The velocity goes to zero somewhere between 3 and 3.25 seconds, which is the point where the height of the arrow reaches its maximum.
At 3.25 seconds, the velocity switches from positive to negative meaning that the arrow begins falling back toward the earth. The velocity reaches 100 feet/second somewhere between 6.25 and 6.5 seconds, which is about the same time that the arrow hits the ground.
Hopefully you have recognized that the velocity curve for this particular situation is a straight line with a negative slope. That straight line crosses the horizontal axis going from positive territory into negative territory about half way between the original release of the arrow and the point where the arrow strikes the ground.
Analysis of the code
A comparison of Listing 2 with Listing 1 shows the addition of the following variables:
Save values for use in next iteration
As you will see when I get into an explanation of the while loop, the variables oldT and oldH are used to save the time value and the height value during each iteration to make those values available during the next iteration.

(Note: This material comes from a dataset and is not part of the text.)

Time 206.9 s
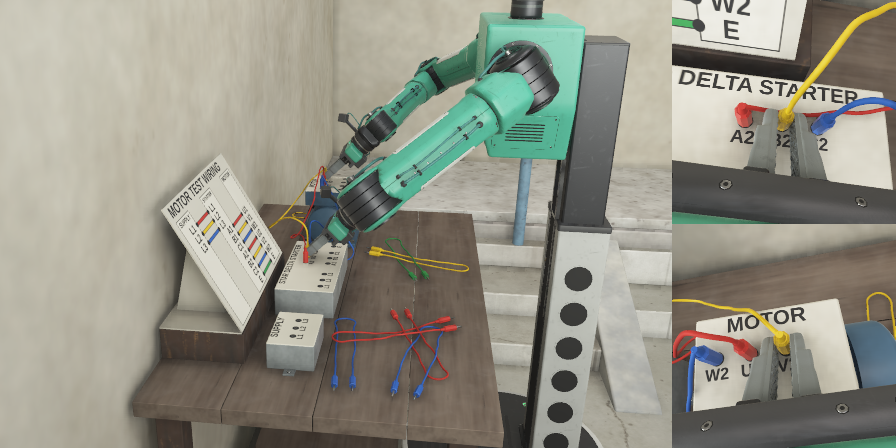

Compute changes in time and height
Inside the while loop, the current value of t and the value stored in oldT are used to compute the change in time since the previous iteration. The current value of h and the value stored in oldH are used to compute the change in height since the previous iteration. These change values are saved in the variables named delT and delH .
Velocity is the ratio of the changes
In this case, the value in delH represents the displacement of the arrow during the time interval and the value stored in delT represents the length of the time interval. As you already know, the velocity is the ratio of those two values. The value for velocity is computed along with the time and the height and then the script executes the next iteration of the while loop.
The while loop
The while loop in Listing 2 begins the same as in Listing 1 . After the new height value is computed, the script performs the computations described above to estimate and display the velocity for the time interval since the previous iteration.
In addition, the script saves the current values of t and h in oldT and oldH to be used to estimate the velocity during the next iteration of the while loop.
Finally, the time value is increased by the value stored in the variable named tInc , and control goes back to the top of the loop where the current value of height is tested to determine if it has become negative (meaning that the arrow has hit the ground).
To repeat the earlier definition, acceleration is the rate of change of velocity.
You learned earlier that velocity is the rate of change of position. Then you learned that we can estimate the velocity of a moving object at a point in time by determining the slope of a curve that plots the position of the object versus time at that particular point in time.
Positive and negative velocity
Positive slopes indicate positive velocity and negative slopes indicate negative velocity. In the case of our arrow, the velocity went to zero and switched from positive to negative at the point where the arrow reached its maximum height and began to fall back toward the earth. In a math class, that point would likely be referred to as an inflection point on the curve of position versus time.
Estimating acceleration
We can extend that procedure to estimate the acceleration of a moving object at a point in time by determining the slope of a curve that plots the velocity of the object versus time at that particular point in time. Positive slopes indicate positive acceleration and negative slopes indicate negative acceleration.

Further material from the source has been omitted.